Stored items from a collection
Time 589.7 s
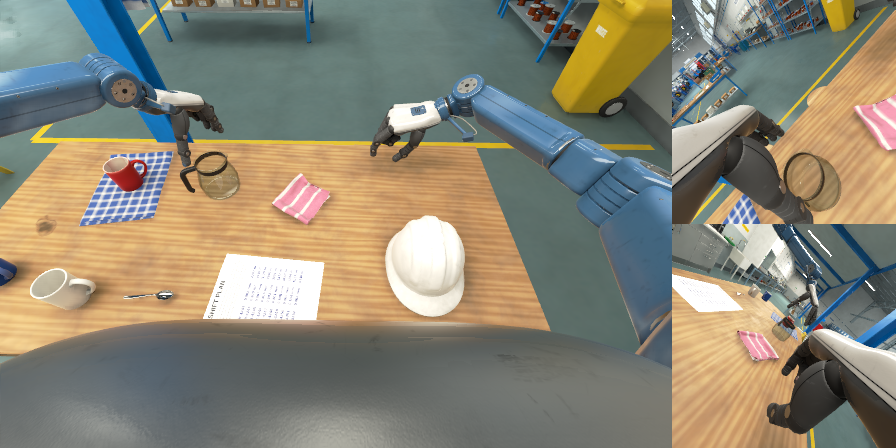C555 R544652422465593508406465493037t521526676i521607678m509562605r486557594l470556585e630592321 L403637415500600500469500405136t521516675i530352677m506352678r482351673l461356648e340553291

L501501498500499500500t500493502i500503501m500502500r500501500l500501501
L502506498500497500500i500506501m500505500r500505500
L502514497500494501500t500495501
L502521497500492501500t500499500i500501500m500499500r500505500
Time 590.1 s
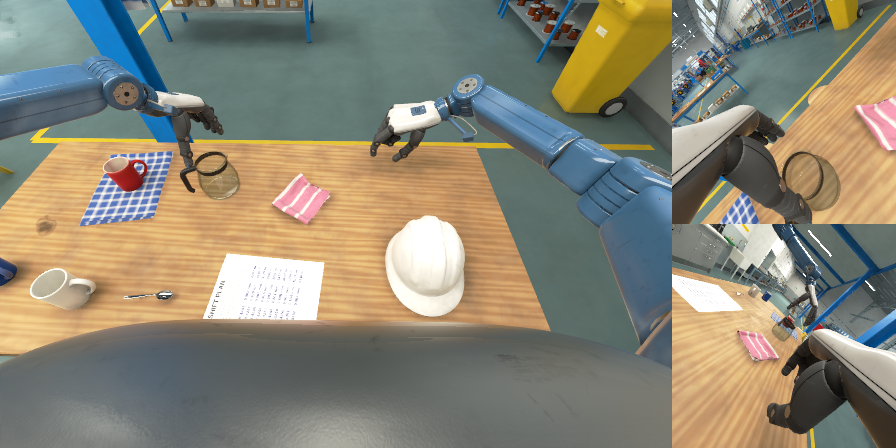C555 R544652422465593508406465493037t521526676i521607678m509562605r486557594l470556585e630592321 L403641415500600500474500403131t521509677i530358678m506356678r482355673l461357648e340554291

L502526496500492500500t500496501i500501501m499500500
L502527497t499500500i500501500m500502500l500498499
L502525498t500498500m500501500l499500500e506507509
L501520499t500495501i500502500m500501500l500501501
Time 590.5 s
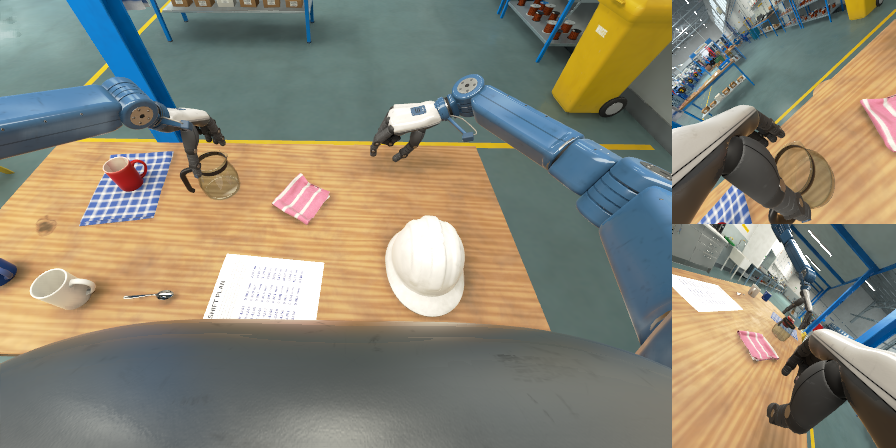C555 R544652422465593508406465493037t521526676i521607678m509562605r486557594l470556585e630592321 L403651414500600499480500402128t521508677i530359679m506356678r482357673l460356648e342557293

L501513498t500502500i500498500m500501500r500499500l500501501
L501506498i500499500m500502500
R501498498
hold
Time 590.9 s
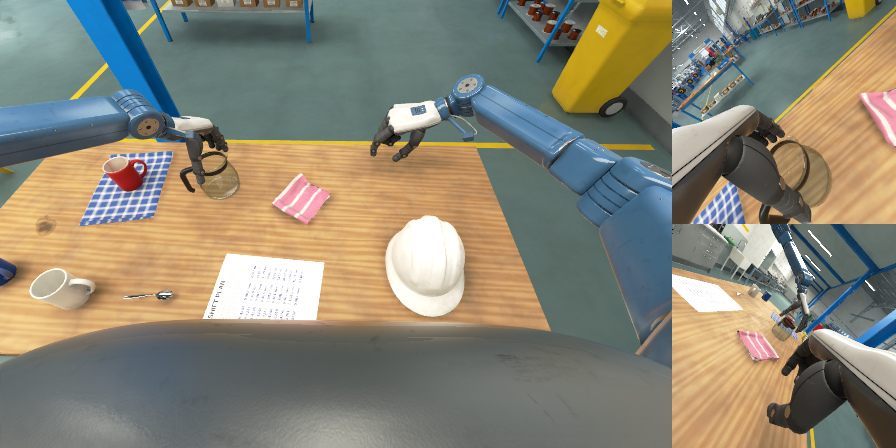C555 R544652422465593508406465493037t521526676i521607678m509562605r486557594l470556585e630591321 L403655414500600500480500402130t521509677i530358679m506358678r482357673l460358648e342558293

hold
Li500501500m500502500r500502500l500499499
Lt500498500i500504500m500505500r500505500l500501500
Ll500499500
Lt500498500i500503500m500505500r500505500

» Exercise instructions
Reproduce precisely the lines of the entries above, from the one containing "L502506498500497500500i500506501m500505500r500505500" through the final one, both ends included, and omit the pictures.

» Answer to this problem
L502506498500497500500i500506501m500505500r500505500
L502514497500494501500t500495501
L502521497500492501500t500499500i500501500m500499500r500505500
Time 590.1 s
C555 R544652422465593508406465493037t521526676i521607678m509562605r486557594l470556585e630592321 L403641415500600500474500403131t521509677i530358678m506356678r482355673l461357648e340554291

L502526496500492500500t500496501i500501501m499500500
L502527497t499500500i500501500m500502500l500498499
L502525498t500498500m500501500l499500500e506507509
L501520499t500495501i500502500m500501500l500501501
Time 590.5 s
C555 R544652422465593508406465493037t521526676i521607678m509562605r486557594l470556585e630592321 L403651414500600499480500402128t521508677i530359679m506356678r482357673l460356648e342557293

L501513498t500502500i500498500m500501500r500499500l500501501
L501506498i500499500m500502500
R501498498
hold
Time 590.9 s
C555 R544652422465593508406465493037t521526676i521607678m509562605r486557594l470556585e630591321 L403655414500600500480500402130t521509677i530358679m506358678r482357673l460358648e342558293

hold
Li500501500m500502500r500502500l500499499
Lt500498500i500504500m500505500r500505500l500501500
Ll500499500
Lt500498500i500503500m500505500r500505500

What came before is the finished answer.